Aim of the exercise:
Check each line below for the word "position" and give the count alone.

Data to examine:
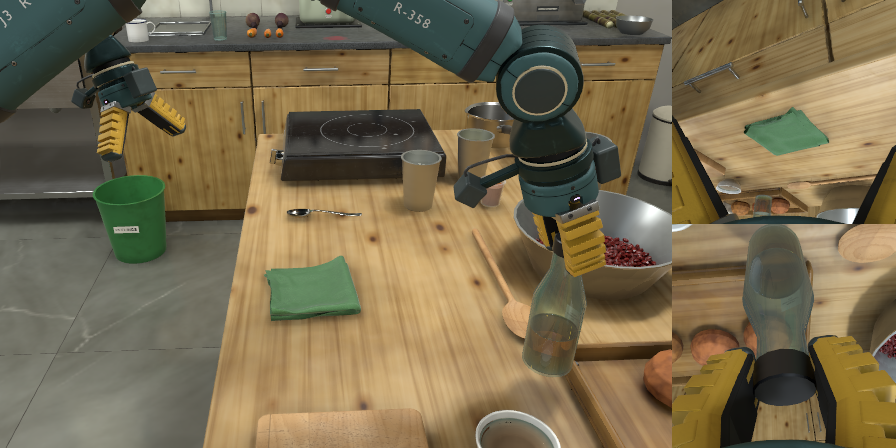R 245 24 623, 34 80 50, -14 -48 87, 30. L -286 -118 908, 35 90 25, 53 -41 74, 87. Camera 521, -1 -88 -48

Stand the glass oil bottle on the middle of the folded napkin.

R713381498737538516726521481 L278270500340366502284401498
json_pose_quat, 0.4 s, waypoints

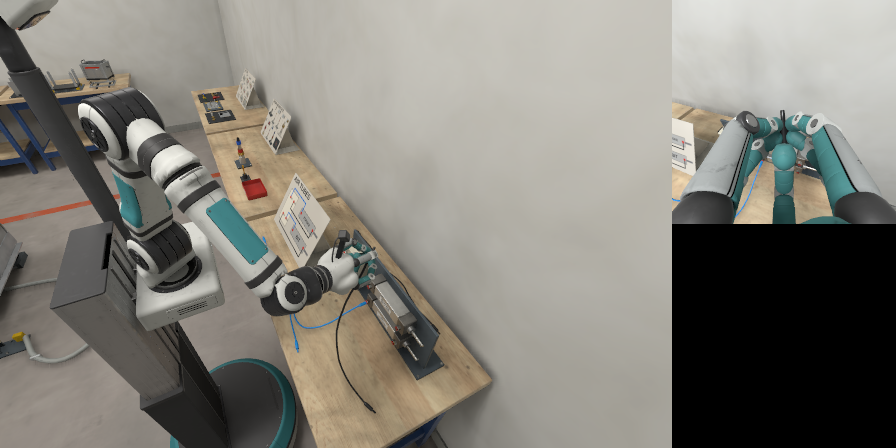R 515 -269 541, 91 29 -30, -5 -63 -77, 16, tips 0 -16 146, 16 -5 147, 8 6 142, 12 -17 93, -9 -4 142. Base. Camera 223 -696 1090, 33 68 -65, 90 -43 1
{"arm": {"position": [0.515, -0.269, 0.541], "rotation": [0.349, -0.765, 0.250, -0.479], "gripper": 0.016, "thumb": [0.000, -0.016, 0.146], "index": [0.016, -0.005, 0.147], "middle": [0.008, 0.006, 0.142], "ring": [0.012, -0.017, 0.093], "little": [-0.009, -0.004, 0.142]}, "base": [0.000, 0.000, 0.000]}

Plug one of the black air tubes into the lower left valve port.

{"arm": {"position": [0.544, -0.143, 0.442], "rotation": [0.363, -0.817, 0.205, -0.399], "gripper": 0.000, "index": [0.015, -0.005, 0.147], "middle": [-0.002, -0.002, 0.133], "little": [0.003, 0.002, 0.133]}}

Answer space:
2